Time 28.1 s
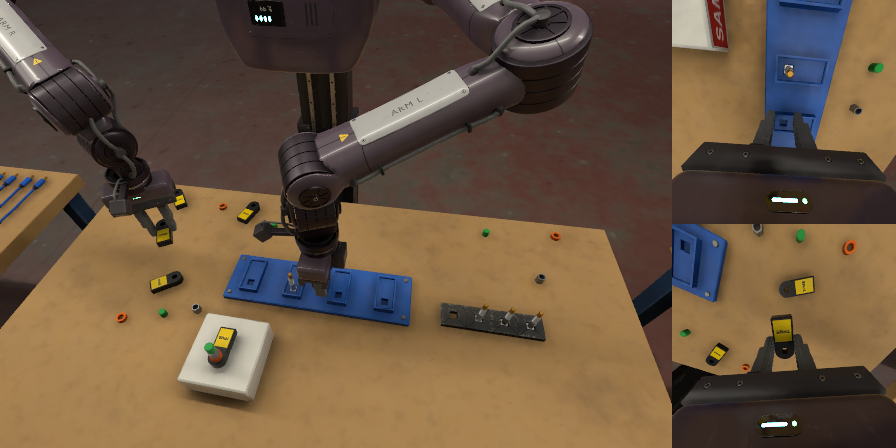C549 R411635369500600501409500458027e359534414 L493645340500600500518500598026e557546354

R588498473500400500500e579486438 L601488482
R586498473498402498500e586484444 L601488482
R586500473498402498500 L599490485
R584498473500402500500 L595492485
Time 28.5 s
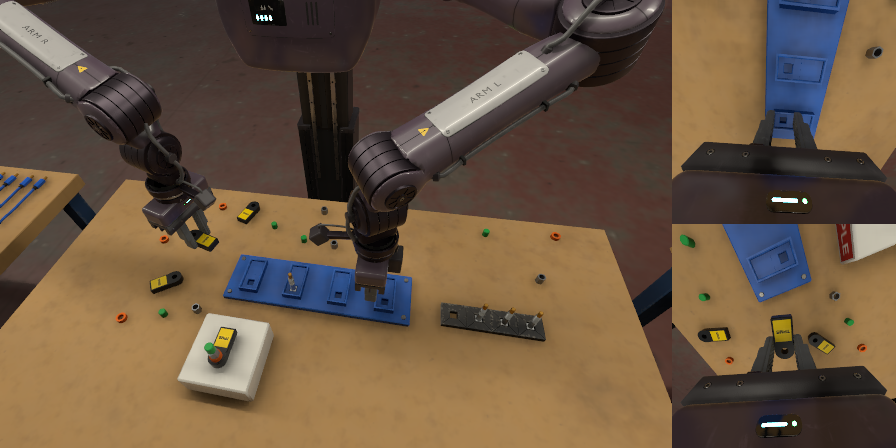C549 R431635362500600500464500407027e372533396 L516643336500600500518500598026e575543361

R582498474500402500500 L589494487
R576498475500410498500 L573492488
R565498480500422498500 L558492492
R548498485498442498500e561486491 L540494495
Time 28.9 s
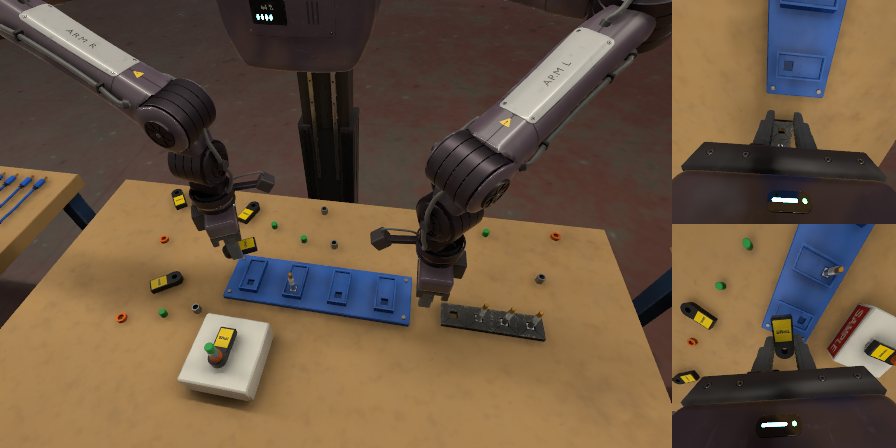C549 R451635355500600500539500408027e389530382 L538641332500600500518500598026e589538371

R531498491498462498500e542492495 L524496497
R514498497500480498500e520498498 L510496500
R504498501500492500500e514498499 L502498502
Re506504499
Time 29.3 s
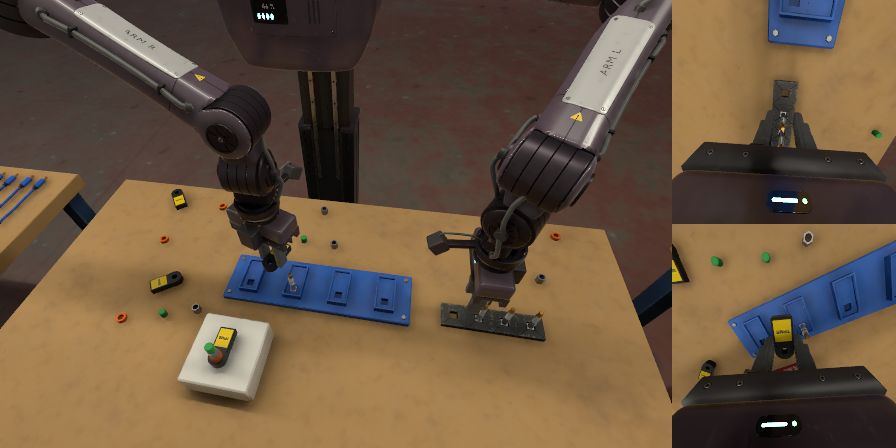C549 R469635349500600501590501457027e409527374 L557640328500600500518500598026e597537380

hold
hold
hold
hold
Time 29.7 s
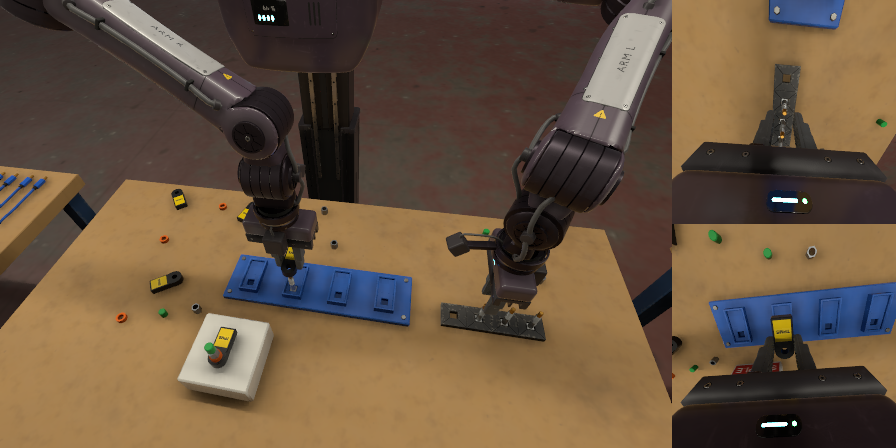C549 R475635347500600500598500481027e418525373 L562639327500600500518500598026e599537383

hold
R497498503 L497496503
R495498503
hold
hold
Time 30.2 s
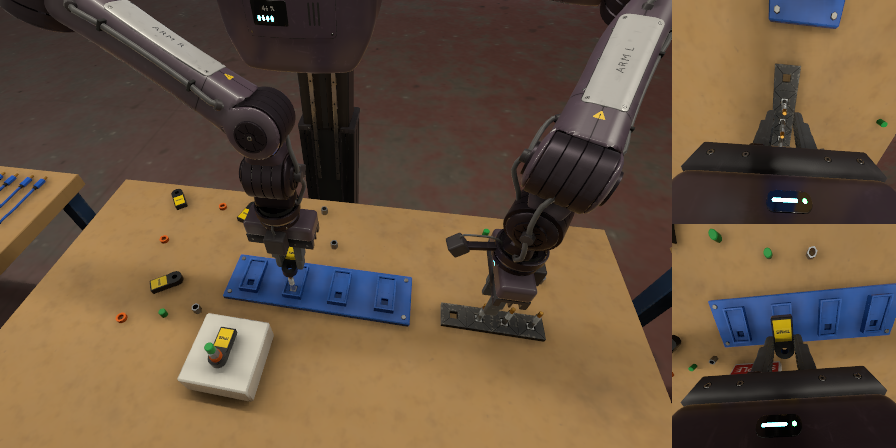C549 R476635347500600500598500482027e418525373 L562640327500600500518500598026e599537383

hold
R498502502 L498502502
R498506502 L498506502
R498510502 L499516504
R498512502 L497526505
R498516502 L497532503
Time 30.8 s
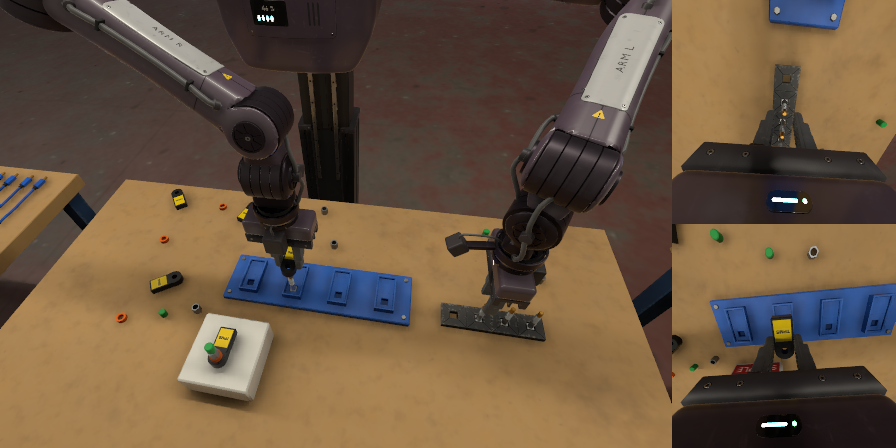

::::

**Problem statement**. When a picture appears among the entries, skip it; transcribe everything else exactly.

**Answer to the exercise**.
Time 28.1 s
C549 R411635369500600501409500458027e359534414 L493645340500600500518500598026e557546354

R588498473500400500500e579486438 L601488482
R586498473498402498500e586484444 L601488482
R586500473498402498500 L599490485
R584498473500402500500 L595492485
Time 28.5 s
C549 R431635362500600500464500407027e372533396 L516643336500600500518500598026e575543361

R582498474500402500500 L589494487
R576498475500410498500 L573492488
R565498480500422498500 L558492492
R548498485498442498500e561486491 L540494495
Time 28.9 s
C549 R451635355500600500539500408027e389530382 L538641332500600500518500598026e589538371

R531498491498462498500e542492495 L524496497
R514498497500480498500e520498498 L510496500
R504498501500492500500e514498499 L502498502
Re506504499
Time 29.3 s
C549 R469635349500600501590501457027e409527374 L557640328500600500518500598026e597537380

hold
hold
hold
hold
Time 29.7 s
C549 R475635347500600500598500481027e418525373 L562639327500600500518500598026e599537383

hold
R497498503 L497496503
R495498503
hold
hold
Time 30.2 s
C549 R476635347500600500598500482027e418525373 L562640327500600500518500598026e599537383

hold
R498502502 L498502502
R498506502 L498506502
R498510502 L499516504
R498512502 L497526505
R498516502 L497532503
Time 30.8 s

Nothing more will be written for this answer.